Soizic Wadge - Coordinator: I Soizic Wadge have been an active member of TSSU since my
arrival at SFU in September 2006. During this time I have acted as Steward for
Chemistry as well as the communication commissioner. It is with great pleasure
that I announce my candidacy for the position of coordinator and I look forward
to serving the members of the TSSU.

Dina Dexter – Treasurer: Since becoming apart of the Teaching and Support Staff Union (TSSU) in
September 2008 I have strived for input, experience and partnership within the TSSU.
I was elected as the Stewart for the Department of Political Science in the
Fall of 2008 and have since maintained an active role as medium between the
TSSU and the members within my department. I have upheld active membership
within the Internal Relations Committee and Education Committee and will gladly
find an active role within the Finance Committee. I found my membership and
participation within the TSSU both meaningful and rewarding; therefore I gladly
will run for the opportunity to fill the position of Treasurer within the
executive of the TSSU.

I have had extensive experience within student organizations dealing with
budgets as well as financial planning; through the position of Fund Raising
Coordinator within the Political Studies Society, the Vice-President of Finance
within the Young Liberals Club and as the Speaker of the Mount Saint Vincent
University Students’ Union I served on the Constitution and Policy Planning
Committee where I helped to assess the cost of the Graduate Health Plan.

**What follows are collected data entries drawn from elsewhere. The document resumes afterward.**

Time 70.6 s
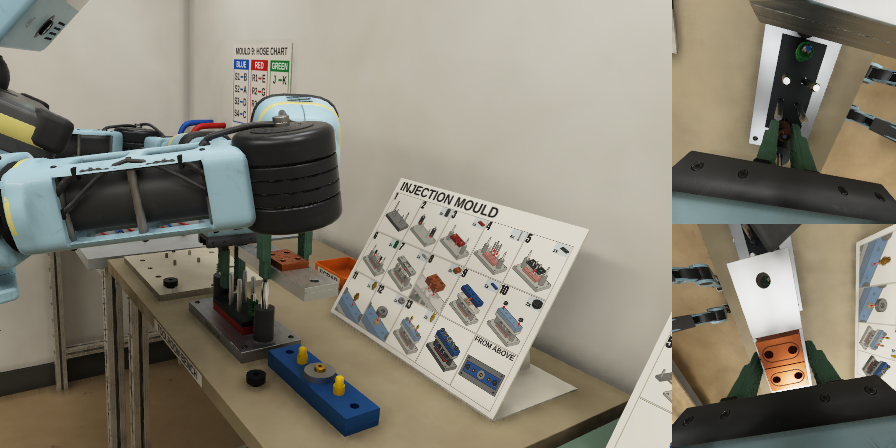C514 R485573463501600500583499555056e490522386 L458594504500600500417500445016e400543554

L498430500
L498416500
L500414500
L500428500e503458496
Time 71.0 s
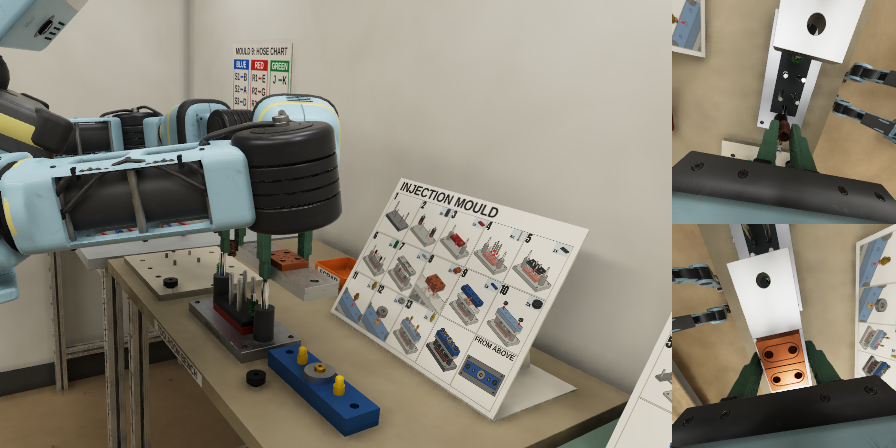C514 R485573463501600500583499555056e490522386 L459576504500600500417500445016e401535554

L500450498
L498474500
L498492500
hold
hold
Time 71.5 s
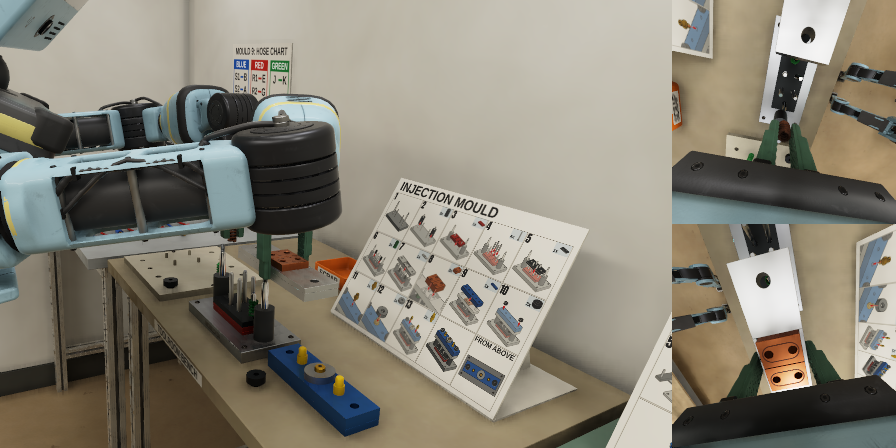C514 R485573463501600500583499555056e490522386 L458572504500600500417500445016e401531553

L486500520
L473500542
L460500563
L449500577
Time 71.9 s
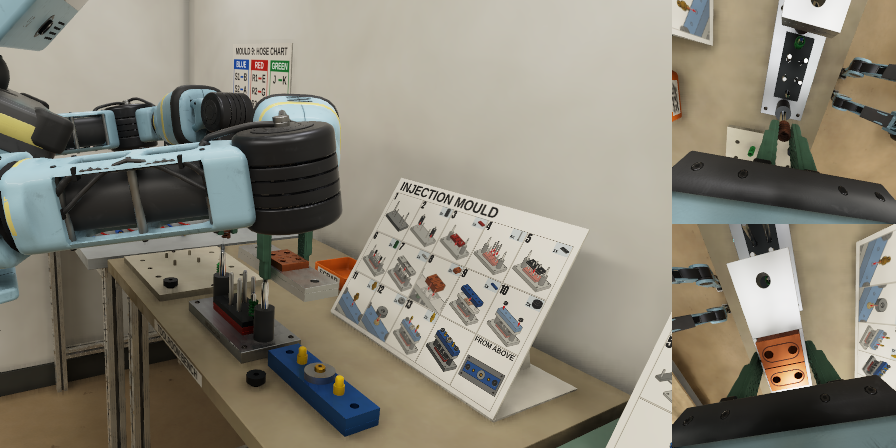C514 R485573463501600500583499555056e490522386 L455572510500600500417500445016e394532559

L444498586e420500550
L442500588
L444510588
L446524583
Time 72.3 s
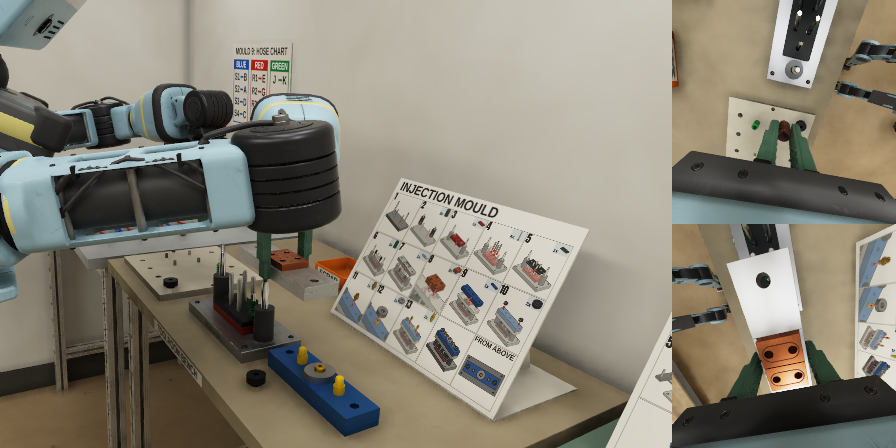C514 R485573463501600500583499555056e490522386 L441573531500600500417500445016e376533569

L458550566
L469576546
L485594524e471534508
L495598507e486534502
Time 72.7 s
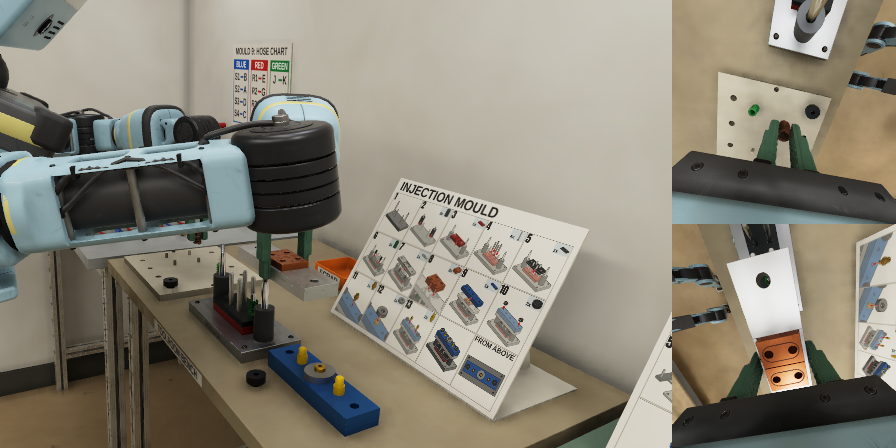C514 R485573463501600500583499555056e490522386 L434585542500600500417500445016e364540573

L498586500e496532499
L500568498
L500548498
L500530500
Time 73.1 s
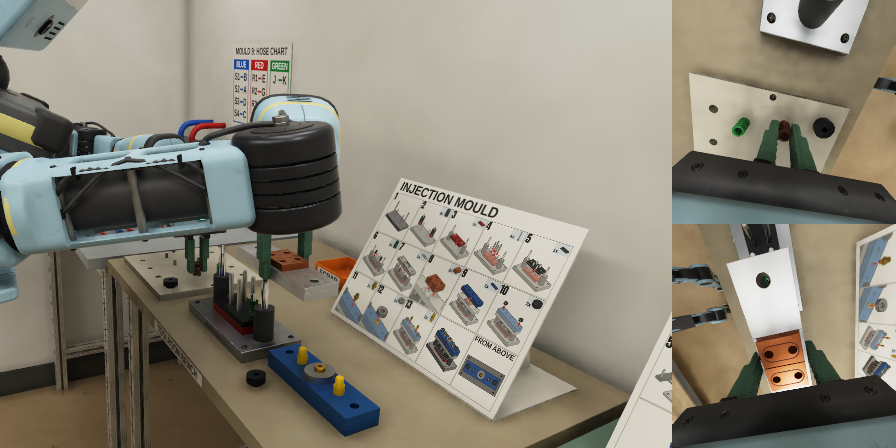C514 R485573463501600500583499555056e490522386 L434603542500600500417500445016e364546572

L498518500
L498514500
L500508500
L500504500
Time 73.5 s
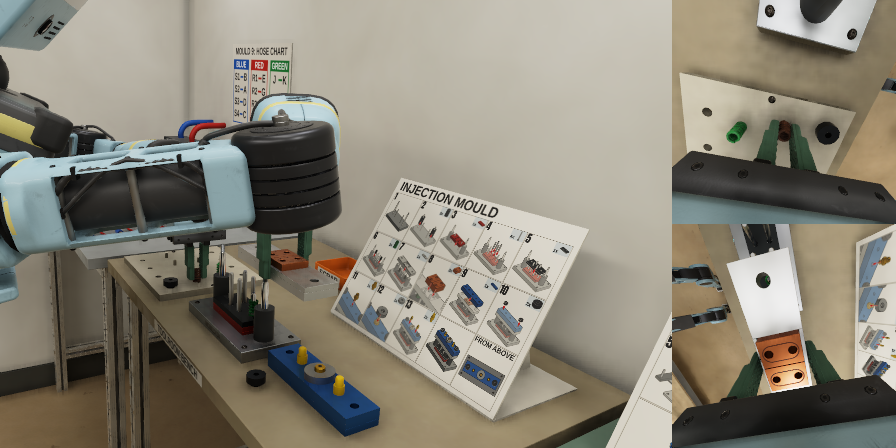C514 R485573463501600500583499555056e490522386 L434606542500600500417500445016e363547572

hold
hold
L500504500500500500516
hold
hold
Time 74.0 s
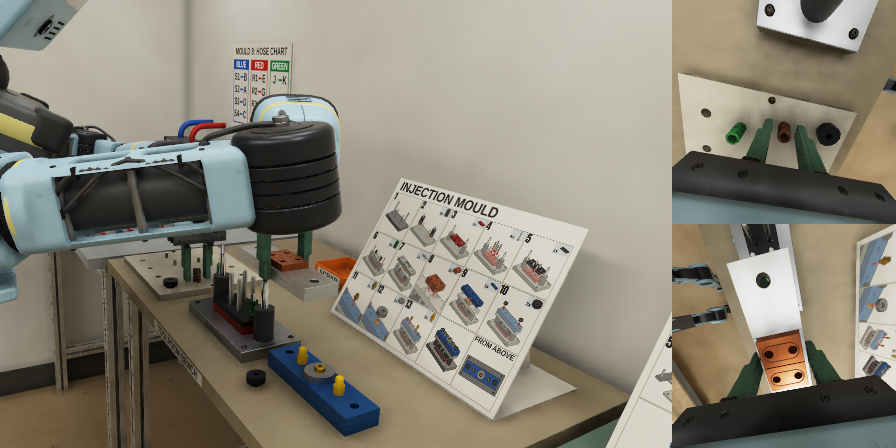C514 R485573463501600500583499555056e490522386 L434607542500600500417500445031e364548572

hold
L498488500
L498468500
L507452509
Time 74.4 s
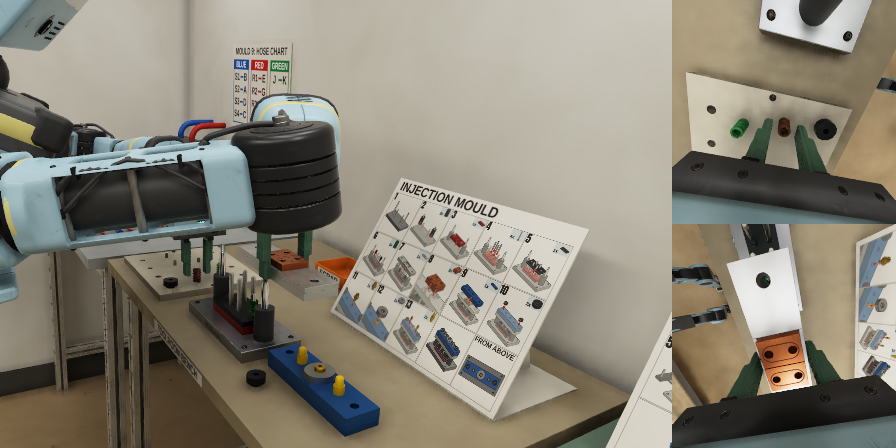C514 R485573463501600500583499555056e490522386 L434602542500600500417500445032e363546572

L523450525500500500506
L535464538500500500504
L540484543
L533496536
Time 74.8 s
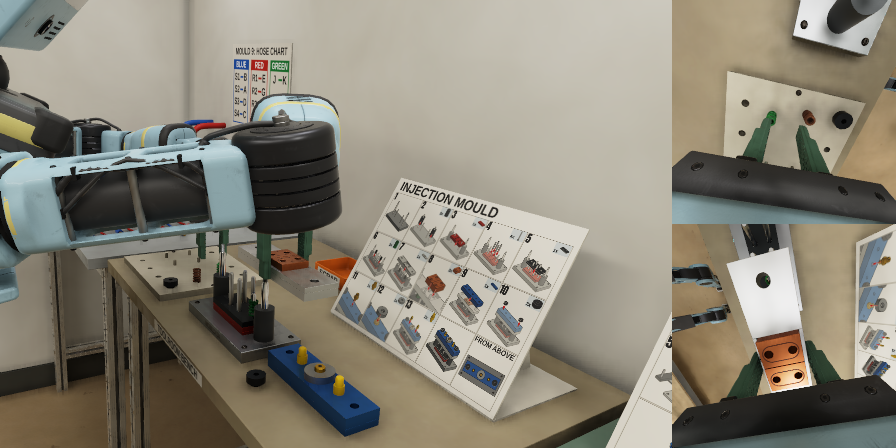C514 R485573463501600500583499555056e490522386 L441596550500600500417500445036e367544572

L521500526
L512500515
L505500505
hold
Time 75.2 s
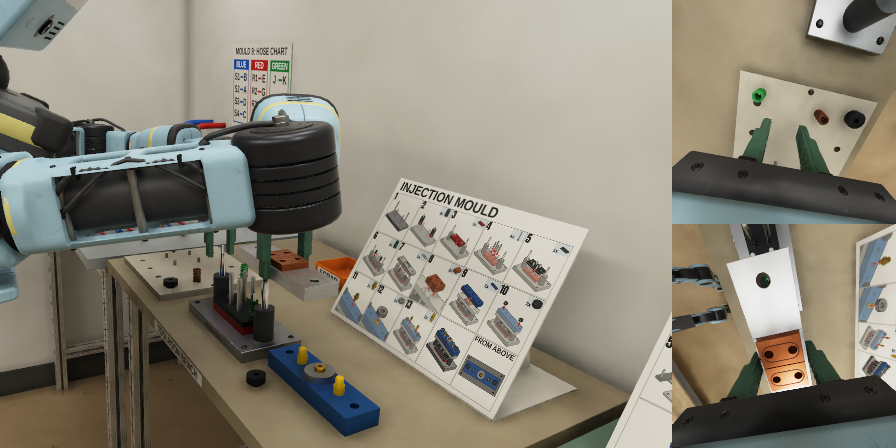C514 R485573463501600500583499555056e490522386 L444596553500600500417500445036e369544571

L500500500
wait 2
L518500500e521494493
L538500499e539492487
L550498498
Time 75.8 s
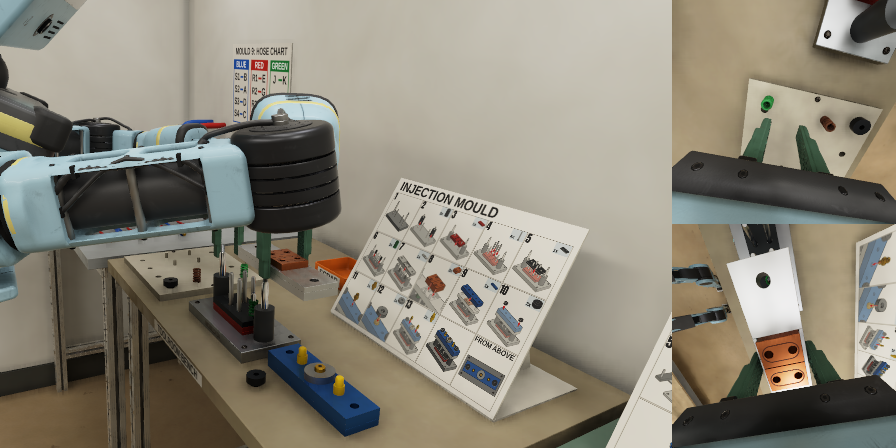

I Look forward to a more in-depth role within the Union,
and to serving our membership.



Emily Gordon – Secretary: I have been a steward for the English department since
September 2008, when I began my PhD at SFU. During my MA I was a secretary for
the English Graduate caucus. Since beginning as a steward, I have realized how
important the union is and decided I would like to contribute beyond my
department. Communication is something I have been working on in my department
this year; running for Secretary is an extension of this interest. I believe
that the role of Secretary is important because keeping track of what has been
said and done, and making this information open and accessible, is the always
the first step for clear communication between TSSU and its members and the
past and the present. I would also like to be Secretary because I (strangely)
enjoy taking notes of meetings.

Jason Tockman – Ex-officio: I am running once more for the position of Ex-Officio in
order to continue
to provide continuity to the TSSU. In this advisory role, I hope to serve as a resource to the rest of the Union’s Executive, regarding the Union’s history, finances, By-laws and policies. I also plan to focus attention on the TSSU’s social justice campaigns and conduct research aroundbargaining.